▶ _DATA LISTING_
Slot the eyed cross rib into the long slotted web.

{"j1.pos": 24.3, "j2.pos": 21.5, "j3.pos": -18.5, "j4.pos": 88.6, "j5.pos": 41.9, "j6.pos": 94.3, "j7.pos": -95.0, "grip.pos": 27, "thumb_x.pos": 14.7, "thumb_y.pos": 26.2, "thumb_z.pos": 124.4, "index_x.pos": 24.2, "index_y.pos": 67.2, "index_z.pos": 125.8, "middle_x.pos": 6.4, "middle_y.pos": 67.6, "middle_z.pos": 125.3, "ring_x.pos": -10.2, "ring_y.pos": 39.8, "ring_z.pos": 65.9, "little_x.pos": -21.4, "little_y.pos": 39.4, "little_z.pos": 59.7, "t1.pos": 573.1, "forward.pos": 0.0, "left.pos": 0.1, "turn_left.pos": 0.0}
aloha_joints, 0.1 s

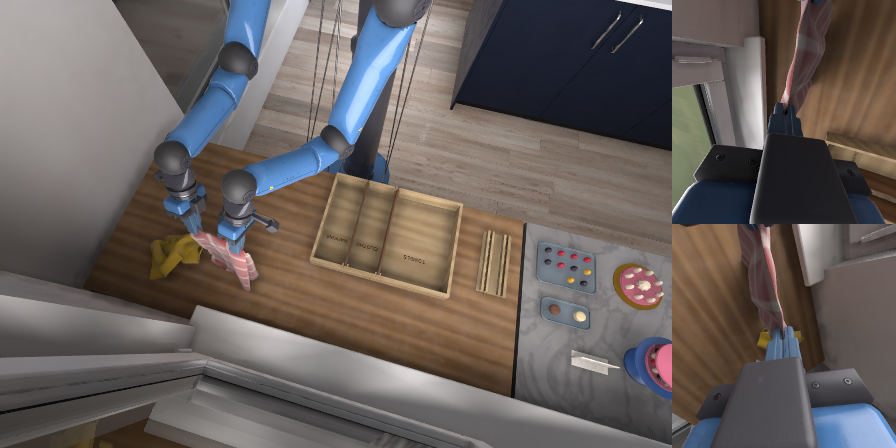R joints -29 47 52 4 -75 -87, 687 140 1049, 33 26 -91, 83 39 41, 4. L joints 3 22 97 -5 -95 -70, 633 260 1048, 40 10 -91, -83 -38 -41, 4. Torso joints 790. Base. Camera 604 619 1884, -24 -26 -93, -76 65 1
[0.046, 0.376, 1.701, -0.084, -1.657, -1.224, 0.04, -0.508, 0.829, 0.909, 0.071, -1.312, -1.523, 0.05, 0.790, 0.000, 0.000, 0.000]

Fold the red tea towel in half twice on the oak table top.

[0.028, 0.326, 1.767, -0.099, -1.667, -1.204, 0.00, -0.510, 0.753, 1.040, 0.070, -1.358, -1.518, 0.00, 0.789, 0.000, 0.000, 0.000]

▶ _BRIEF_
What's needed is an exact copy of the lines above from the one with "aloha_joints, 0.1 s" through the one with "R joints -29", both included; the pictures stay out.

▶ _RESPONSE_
aloha_joints, 0.1 s

R joints -29 47 52 4 -75 -87, 687 140 1049, 33 26 -91, 83 39 41, 4. L joints 3 22 97 -5 -95 -70, 633 260 1048, 40 10 -91, -83 -38 -41, 4. Torso joints 790. Base. Camera 604 619 1884, -24 -26 -93, -76 65 1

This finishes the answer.